In today’s Gospel there is an aspect of Mary’s motherhood that is important for all of us. Hearing those things the shepherds had to say, Mary’s response was to hold them in her heart or, as another translation has it, she treasured these things and pondered them in her heart. In doing this Mary gives truth a space to unfold. The mystery of what is unfolding needs time to disclose itself. By holding these things in her heart, Mary allows the mystery of Jesus to grow in her heart. The truth of what is happening will be revealed.

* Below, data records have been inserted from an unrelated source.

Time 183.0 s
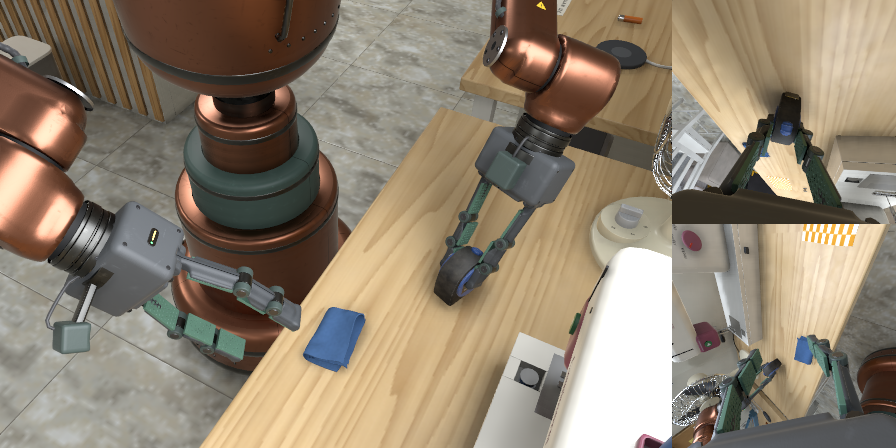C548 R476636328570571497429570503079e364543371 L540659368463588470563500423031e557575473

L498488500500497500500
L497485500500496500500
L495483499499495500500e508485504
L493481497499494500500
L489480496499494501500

Truth is not always easy to see. The truth about slavery in our country took many generations to be recognized. The seven mea culpas are cultural sins that go back centuries. There could be seven things we are doing now that future generations will repent. Only prophets have eyes for the present. Prophets see things as God sees them. Mary is a great prophet, not so much for what she says but from the various ways she comes to us in the Gospels. “Treasuring and pondering in her heart” is an approach to life. St. Bernard says there is a song for every stage of growth in our life. But he says there is only one song of songs. “…It is not a melody that resounds abroad but the very music of the heart, not a trilling on the lyre, but an inward pulsing of delight, a harmony not of voices but of wills?”
There are all kinds of theories on how we know, how we come to truth. None is better than this harmony of wills — our will and God’s will. Mary is our great model, uniting her will with God’s will. This marriage brought new life into the world, a saving life, the very life of God.
At this Eucharist we are invited to share in this life, to unite our will to God’s will. And on this feast day we are invited to place the unfolding of this new year in Mary’s arms, that we too may find there the “music of the heart.”